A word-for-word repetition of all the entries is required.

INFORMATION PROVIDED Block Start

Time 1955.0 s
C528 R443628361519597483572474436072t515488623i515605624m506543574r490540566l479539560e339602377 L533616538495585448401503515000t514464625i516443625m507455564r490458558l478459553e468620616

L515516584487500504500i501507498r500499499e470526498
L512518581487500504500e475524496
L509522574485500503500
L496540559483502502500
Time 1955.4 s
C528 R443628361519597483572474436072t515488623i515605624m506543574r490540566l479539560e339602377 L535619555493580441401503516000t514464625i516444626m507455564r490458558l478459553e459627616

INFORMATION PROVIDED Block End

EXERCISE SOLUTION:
Time 1955.0 s
C528 R443628361519597483572474436072t515488623i515605624m506543574r490540566l479539560e339602377 L533616538495585448401503515000t514464625i516443625m507455564r490458558l478459553e468620616

L515516584487500504500i501507498r500499499e470526498
L512518581487500504500e475524496
L509522574485500503500
L496540559483502502500
Time 1955.4 s
C528 R443628361519597483572474436072t515488623i515605624m506543574r490540566l479539560e339602377 L535619555493580441401503516000t514464625i516444626m507455564r490458558l478459553e459627616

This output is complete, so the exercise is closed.